I know this has been mentioned before but it seems most of the threads end up with different conclusions depending on who is responding so I thought I would ask again.  There seems to be a huge gap between different doctors recommendations which is very scary when facing a disease like melanoma.  I would really appreciate it if you might comment on advice you have been given and what stage you were/age at the time.  Also if you did fall pregnant what the outcome was (although I know that is just anecdotal evidence at the end of the day it is encouraging to hear).

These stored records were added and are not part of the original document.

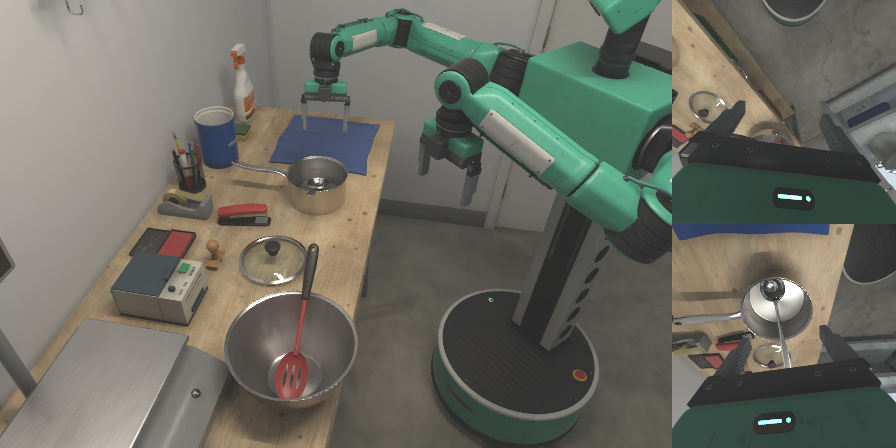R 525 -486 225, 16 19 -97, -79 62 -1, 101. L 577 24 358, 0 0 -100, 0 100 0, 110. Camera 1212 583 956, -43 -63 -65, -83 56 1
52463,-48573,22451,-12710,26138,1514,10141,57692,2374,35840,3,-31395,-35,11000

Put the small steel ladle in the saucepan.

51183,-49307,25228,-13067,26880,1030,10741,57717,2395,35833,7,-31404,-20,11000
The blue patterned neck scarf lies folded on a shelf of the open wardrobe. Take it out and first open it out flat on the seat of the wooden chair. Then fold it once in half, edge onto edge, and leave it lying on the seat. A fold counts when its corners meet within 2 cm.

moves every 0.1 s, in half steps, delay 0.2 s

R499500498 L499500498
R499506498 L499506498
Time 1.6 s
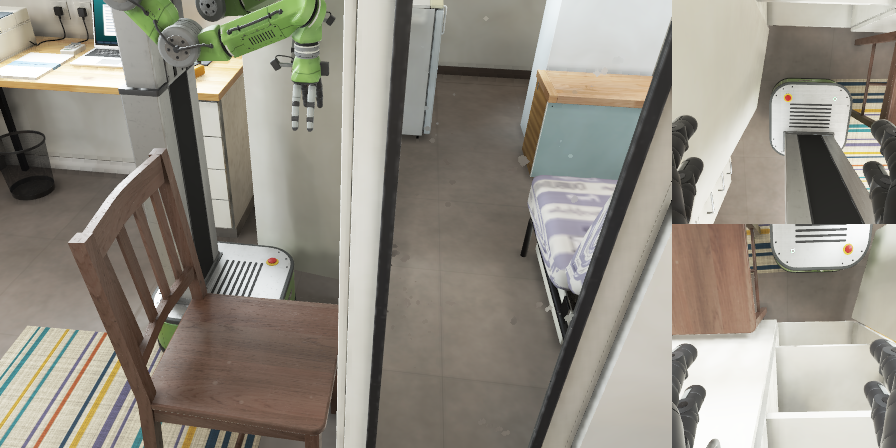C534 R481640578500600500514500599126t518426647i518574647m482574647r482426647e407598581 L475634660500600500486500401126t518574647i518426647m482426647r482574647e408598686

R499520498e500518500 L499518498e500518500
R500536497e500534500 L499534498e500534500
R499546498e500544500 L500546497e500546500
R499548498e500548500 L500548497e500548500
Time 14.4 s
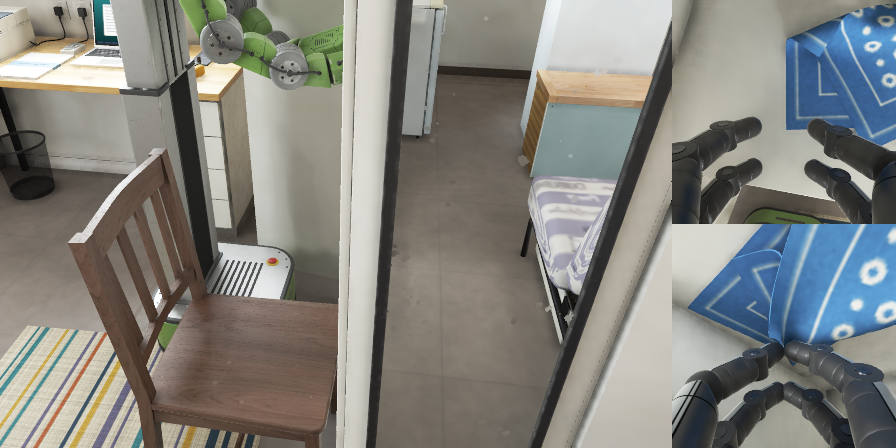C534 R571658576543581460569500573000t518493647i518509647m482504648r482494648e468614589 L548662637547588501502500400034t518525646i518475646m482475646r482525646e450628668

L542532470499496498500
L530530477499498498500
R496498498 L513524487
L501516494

It feels selfish to write about this here when so many people are struggling so much with this disease, but the prospect of worsening your prognosis with pregnancy is frightening.  Made more so by the disparity in opinions within the medical fraternity.  I'm not sure if this is clinical bias, or perhaps lack of up to date knowledge that drives this.  From my reading, Marcia Driscoll's most recent 2010 review of the data suggests no correlation between pregnancy and melanoma/hormone use such as oral contraceptives/HRT and melanoma etc.  I am reassured when I read the article but I know some researchers get a bee in their bonnet about things and perhaps she is in the group favouring pregnancy. I recall lots of comments on this website, some women who have died following pregnancy with young children left behind.  I'm not sure of their stage when they fell pregnant but I know some have been convinced progression of their disease was related to pregnancy/IVF.

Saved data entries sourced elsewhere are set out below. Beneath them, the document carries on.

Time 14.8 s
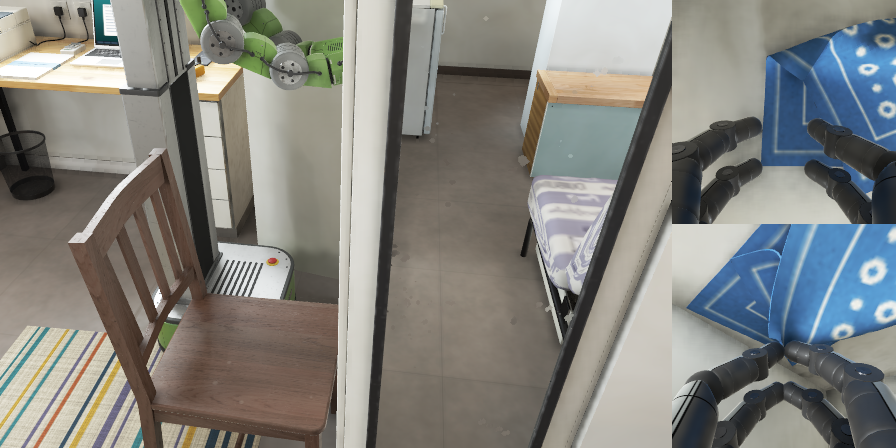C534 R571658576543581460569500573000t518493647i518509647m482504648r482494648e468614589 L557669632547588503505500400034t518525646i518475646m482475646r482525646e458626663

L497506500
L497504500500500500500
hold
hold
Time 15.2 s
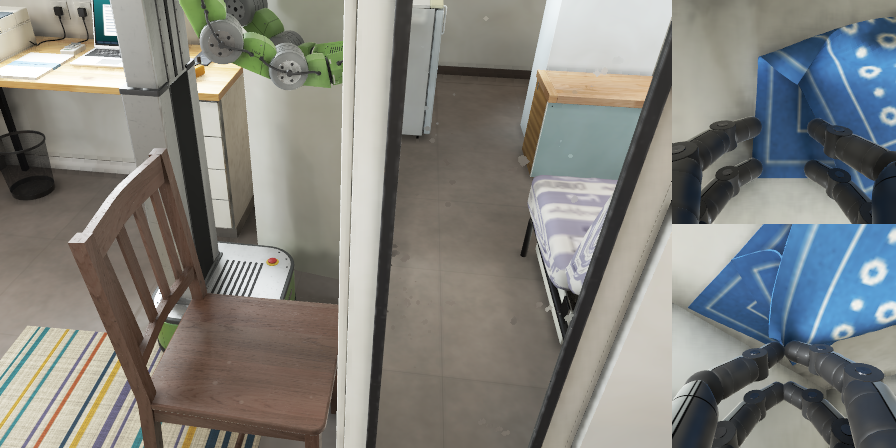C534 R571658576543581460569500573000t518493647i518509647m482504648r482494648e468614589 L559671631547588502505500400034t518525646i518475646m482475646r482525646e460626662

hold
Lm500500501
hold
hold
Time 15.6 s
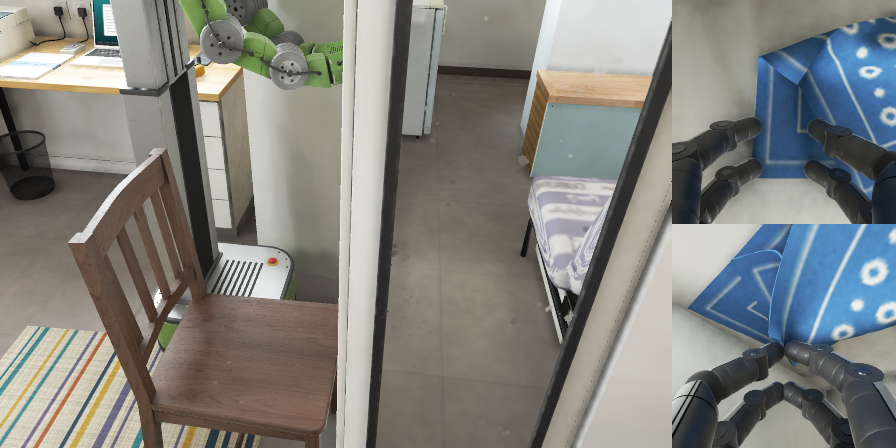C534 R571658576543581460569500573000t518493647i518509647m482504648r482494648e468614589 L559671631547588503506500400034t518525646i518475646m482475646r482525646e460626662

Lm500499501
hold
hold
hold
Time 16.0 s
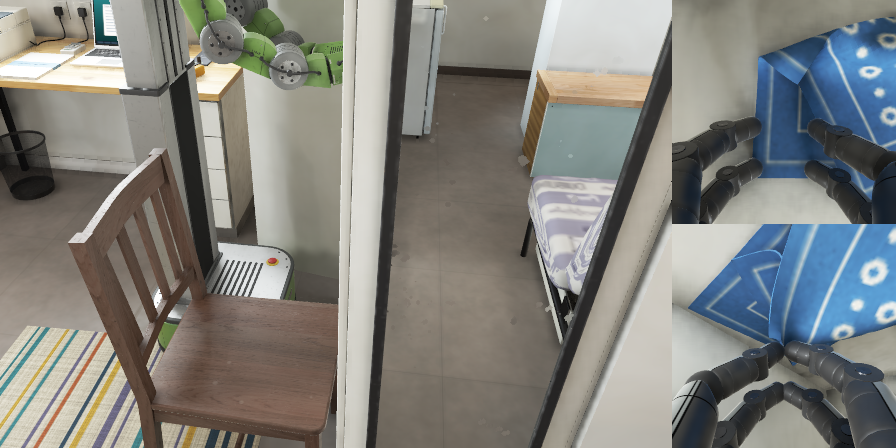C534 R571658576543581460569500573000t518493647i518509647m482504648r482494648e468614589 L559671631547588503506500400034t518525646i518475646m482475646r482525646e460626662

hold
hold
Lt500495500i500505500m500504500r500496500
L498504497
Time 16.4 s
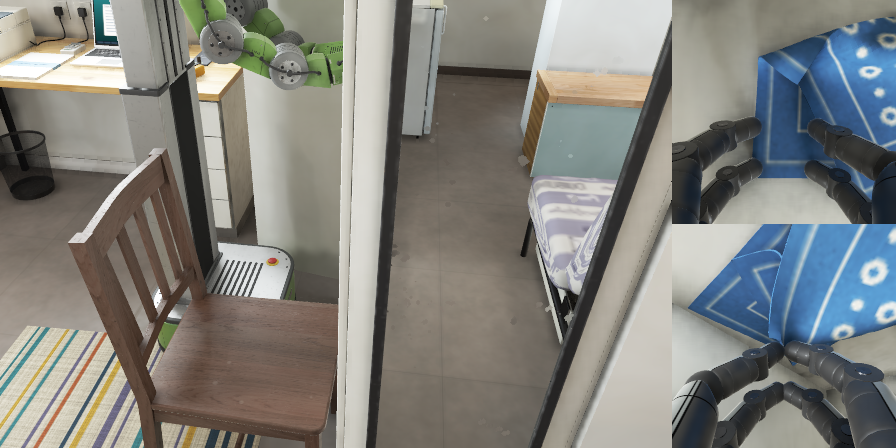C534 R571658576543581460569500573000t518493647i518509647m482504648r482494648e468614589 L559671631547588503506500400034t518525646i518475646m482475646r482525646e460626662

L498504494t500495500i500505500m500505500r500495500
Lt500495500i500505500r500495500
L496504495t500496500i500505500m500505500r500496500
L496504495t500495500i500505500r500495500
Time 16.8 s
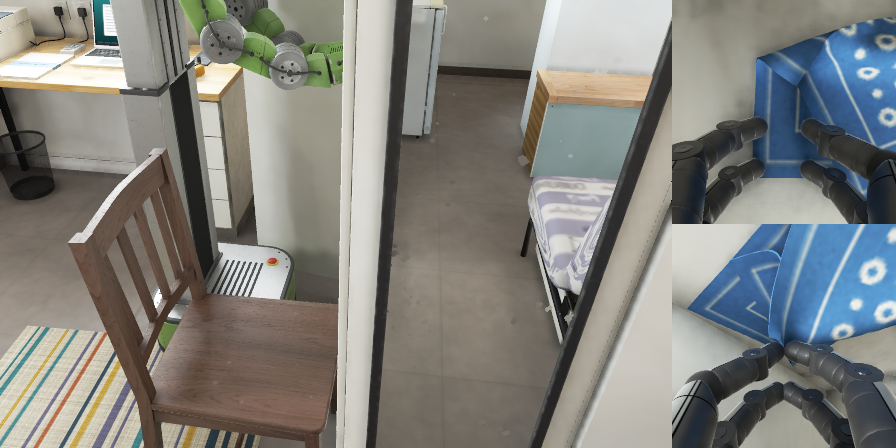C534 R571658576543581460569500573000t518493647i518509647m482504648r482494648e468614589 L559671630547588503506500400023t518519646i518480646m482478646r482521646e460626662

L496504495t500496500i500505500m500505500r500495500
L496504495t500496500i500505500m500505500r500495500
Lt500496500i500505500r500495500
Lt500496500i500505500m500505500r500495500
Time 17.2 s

My situation is that I am 37 and have two beautiful children.  I do not want to leave them without a mother and would not want to take a risk with that.  Similarly I do not want to not get pregnant if there is no real increased risk of recurrence as per this article and some advice I have received.  We have wanted a large family of 4 children and time is running out for that dream so it is decision time.  2 years ago I had a Stage 1 melanoma removed which grew during pregnancy.  It was Stage 1, no ulc, <1 mitosis, 0.83mm, Clarkes IV, neg SLNB.  I saw three doctors before it was removed and only then because it was "bothering me", it was itchy. 

I have consulted various people - two dermatologists told me with the latest literature "no worries", dont "not get pregnant" because of the melanoma.  A surgeon (melanoma specialist) vaguely said, well if you wait 2 years you should be right.  More recently a Prof of Surg (melanoma specialist) has  said that if I fell pregnant, and if I were to recur, pregnancy would bring this forward.  (this was not borne out by my reading of Marcia Driscoll's review). 

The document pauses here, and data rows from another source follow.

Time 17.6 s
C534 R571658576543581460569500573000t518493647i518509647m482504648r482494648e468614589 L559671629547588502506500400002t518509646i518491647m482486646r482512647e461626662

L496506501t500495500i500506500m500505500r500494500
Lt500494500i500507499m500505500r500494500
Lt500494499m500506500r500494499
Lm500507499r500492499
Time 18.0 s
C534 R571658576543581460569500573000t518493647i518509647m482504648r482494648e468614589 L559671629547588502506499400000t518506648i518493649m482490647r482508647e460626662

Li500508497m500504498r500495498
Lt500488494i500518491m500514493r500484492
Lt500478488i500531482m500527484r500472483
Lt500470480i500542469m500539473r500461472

This is very rambly and if you have managed to get this far you must be interested in pregnancy and melanoma.  I would really appreciate it if you would share the advice you have been given along with your age and stage of disease to see if there is any real consensus.  I am not sure if this truly does remain controversial or if it truly is reasonable just to go ahead with no real increase in risk (as per my reading of Marcia Driscolls review).

 

Melanoma tends to bring out the anxiety in me and I feel flustered just writing this and trying to get my thoughts together on the topic.  Hope this makes sense to you and thank you for reading.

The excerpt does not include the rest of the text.